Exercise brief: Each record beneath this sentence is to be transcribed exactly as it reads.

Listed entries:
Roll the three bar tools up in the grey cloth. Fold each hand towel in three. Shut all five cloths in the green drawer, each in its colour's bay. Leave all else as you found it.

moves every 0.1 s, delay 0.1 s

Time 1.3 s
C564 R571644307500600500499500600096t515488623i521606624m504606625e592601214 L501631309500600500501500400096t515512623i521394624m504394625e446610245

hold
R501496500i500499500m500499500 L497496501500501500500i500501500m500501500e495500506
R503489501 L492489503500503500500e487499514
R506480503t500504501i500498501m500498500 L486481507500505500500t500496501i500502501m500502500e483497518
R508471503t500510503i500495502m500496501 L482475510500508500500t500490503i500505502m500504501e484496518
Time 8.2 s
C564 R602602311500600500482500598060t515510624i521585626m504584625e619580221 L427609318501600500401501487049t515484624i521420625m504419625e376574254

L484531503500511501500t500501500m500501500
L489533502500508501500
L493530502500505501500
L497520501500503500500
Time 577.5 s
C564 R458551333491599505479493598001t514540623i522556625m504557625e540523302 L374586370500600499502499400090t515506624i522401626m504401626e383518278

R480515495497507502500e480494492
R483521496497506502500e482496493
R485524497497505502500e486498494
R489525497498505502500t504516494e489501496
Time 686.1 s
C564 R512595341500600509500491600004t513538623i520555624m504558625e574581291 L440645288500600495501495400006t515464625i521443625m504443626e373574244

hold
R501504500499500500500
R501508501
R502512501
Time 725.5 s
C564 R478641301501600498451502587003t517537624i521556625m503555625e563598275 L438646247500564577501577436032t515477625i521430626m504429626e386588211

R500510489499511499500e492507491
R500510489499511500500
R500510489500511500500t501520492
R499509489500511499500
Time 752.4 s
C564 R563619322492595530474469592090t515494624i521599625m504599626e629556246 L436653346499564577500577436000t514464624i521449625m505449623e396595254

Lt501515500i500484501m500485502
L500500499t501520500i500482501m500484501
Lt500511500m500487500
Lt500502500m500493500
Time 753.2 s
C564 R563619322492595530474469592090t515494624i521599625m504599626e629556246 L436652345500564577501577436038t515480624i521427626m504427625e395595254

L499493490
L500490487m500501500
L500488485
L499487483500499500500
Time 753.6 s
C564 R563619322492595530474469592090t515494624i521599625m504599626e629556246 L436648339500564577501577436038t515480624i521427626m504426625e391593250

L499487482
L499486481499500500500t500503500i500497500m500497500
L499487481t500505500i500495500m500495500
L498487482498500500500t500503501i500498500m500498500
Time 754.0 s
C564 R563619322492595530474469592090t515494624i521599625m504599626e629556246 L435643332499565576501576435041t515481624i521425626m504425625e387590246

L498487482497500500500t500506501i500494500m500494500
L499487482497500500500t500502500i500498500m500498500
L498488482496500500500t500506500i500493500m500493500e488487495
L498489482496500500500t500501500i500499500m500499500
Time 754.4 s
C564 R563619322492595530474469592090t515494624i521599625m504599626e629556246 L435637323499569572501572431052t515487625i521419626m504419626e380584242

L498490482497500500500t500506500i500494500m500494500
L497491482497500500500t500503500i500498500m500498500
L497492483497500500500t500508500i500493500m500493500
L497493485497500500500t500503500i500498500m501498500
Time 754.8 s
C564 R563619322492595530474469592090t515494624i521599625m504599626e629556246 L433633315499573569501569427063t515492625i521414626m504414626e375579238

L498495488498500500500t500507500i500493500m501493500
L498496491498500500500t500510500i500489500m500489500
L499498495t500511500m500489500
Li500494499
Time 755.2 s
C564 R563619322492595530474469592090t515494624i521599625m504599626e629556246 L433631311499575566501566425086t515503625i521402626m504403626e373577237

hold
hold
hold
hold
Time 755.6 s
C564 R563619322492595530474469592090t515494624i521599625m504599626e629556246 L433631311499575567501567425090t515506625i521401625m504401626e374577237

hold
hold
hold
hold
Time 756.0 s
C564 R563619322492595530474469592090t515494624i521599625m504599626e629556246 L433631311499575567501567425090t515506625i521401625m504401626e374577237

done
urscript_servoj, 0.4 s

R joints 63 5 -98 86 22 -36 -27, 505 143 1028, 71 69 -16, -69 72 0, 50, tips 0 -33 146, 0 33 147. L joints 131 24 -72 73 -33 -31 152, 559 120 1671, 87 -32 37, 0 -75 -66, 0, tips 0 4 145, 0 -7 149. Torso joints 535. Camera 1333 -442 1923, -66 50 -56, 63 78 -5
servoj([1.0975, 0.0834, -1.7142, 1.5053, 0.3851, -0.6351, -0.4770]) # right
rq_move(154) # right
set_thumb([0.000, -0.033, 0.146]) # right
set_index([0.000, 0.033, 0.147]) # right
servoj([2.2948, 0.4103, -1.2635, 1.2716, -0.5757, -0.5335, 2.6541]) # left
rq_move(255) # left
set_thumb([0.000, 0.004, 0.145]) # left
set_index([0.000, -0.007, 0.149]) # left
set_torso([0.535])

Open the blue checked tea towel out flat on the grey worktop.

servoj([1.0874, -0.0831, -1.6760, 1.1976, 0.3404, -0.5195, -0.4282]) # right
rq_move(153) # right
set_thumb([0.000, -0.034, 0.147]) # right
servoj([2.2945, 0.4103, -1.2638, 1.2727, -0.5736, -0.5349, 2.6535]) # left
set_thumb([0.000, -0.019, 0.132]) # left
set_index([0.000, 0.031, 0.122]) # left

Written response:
Roll the three bar tools up in the grey cloth. Fold each hand towel in three. Shut all five cloths in the green drawer, each in its colour's bay. Leave all else as you found it.

moves every 0.1 s, delay 0.1 s

Time 1.3 s
C564 R571644307500600500499500600096t515488623i521606624m504606625e592601214 L501631309500600500501500400096t515512623i521394624m504394625e446610245

hold
R501496500i500499500m500499500 L497496501500501500500i500501500m500501500e495500506
R503489501 L492489503500503500500e487499514
R506480503t500504501i500498501m500498500 L486481507500505500500t500496501i500502501m500502500e483497518
R508471503t500510503i500495502m500496501 L482475510500508500500t500490503i500505502m500504501e484496518
Time 8.2 s
C564 R602602311500600500482500598060t515510624i521585626m504584625e619580221 L427609318501600500401501487049t515484624i521420625m504419625e376574254

L484531503500511501500t500501500m500501500
L489533502500508501500
L493530502500505501500
L497520501500503500500
Time 577.5 s
C564 R458551333491599505479493598001t514540623i522556625m504557625e540523302 L374586370500600499502499400090t515506624i522401626m504401626e383518278

R480515495497507502500e480494492
R483521496497506502500e482496493
R485524497497505502500e486498494
R489525497498505502500t504516494e489501496
Time 686.1 s
C564 R512595341500600509500491600004t513538623i520555624m504558625e574581291 L440645288500600495501495400006t515464625i521443625m504443626e373574244

hold
R501504500499500500500
R501508501
R502512501
Time 725.5 s
C564 R478641301501600498451502587003t517537624i521556625m503555625e563598275 L438646247500564577501577436032t515477625i521430626m504429626e386588211

R500510489499511499500e492507491
R500510489499511500500
R500510489500511500500t501520492
R499509489500511499500
Time 752.4 s
C564 R563619322492595530474469592090t515494624i521599625m504599626e629556246 L436653346499564577500577436000t514464624i521449625m505449623e396595254

Lt501515500i500484501m500485502
L500500499t501520500i500482501m500484501
Lt500511500m500487500
Lt500502500m500493500
Time 753.2 s
C564 R563619322492595530474469592090t515494624i521599625m504599626e629556246 L436652345500564577501577436038t515480624i521427626m504427625e395595254

L499493490
L500490487m500501500
L500488485
L499487483500499500500
Time 753.6 s
C564 R563619322492595530474469592090t515494624i521599625m504599626e629556246 L436648339500564577501577436038t515480624i521427626m504426625e391593250

L499487482
L499486481499500500500t500503500i500497500m500497500
L499487481t500505500i500495500m500495500
L498487482498500500500t500503501i500498500m500498500
Time 754.0 s
C564 R563619322492595530474469592090t515494624i521599625m504599626e629556246 L435643332499565576501576435041t515481624i521425626m504425625e387590246

L498487482497500500500t500506501i500494500m500494500
L499487482497500500500t500502500i500498500m500498500
L498488482496500500500t500506500i500493500m500493500e488487495
L498489482496500500500t500501500i500499500m500499500
Time 754.4 s
C564 R563619322492595530474469592090t515494624i521599625m504599626e629556246 L435637323499569572501572431052t515487625i521419626m504419626e380584242

L498490482497500500500t500506500i500494500m500494500
L497491482497500500500t500503500i500498500m500498500
L497492483497500500500t500508500i500493500m500493500
L497493485497500500500t500503500i500498500m501498500
Time 754.8 s
C564 R563619322492595530474469592090t515494624i521599625m504599626e629556246 L433633315499573569501569427063t515492625i521414626m504414626e375579238

L498495488498500500500t500507500i500493500m501493500
L498496491498500500500t500510500i500489500m500489500
L499498495t500511500m500489500
Li500494499
Time 755.2 s
C564 R563619322492595530474469592090t515494624i521599625m504599626e629556246 L433631311499575566501566425086t515503625i521402626m504403626e373577237

hold
hold
hold
hold
Time 755.6 s
C564 R563619322492595530474469592090t515494624i521599625m504599626e629556246 L433631311499575567501567425090t515506625i521401625m504401626e374577237

hold
hold
hold
hold
Time 756.0 s
C564 R563619322492595530474469592090t515494624i521599625m504599626e629556246 L433631311499575567501567425090t515506625i521401625m504401626e374577237

done
urscript_servoj, 0.4 s

R joints 63 5 -98 86 22 -36 -27, 505 143 1028, 71 69 -16, -69 72 0, 50, tips 0 -33 146, 0 33 147. L joints 131 24 -72 73 -33 -31 152, 559 120 1671, 87 -32 37, 0 -75 -66, 0, tips 0 4 145, 0 -7 149. Torso joints 535. Camera 1333 -442 1923, -66 50 -56, 63 78 -5
servoj([1.0975, 0.0834, -1.7142, 1.5053, 0.3851, -0.6351, -0.4770]) # right
rq_move(154) # right
set_thumb([0.000, -0.033, 0.146]) # right
set_index([0.000, 0.033, 0.147]) # right
servoj([2.2948, 0.4103, -1.2635, 1.2716, -0.5757, -0.5335, 2.6541]) # left
rq_move(255) # left
set_thumb([0.000, 0.004, 0.145]) # left
set_index([0.000, -0.007, 0.149]) # left
set_torso([0.535])

Open the blue checked tea towel out flat on the grey worktop.

servoj([1.0874, -0.0831, -1.6760, 1.1976, 0.3404, -0.5195, -0.4282]) # right
rq_move(153) # right
set_thumb([0.000, -0.034, 0.147]) # right
servoj([2.2945, 0.4103, -1.2638, 1.2727, -0.5736, -0.5349, 2.6535]) # left
set_thumb([0.000, -0.019, 0.132]) # left
set_index([0.000, 0.031, 0.122]) # left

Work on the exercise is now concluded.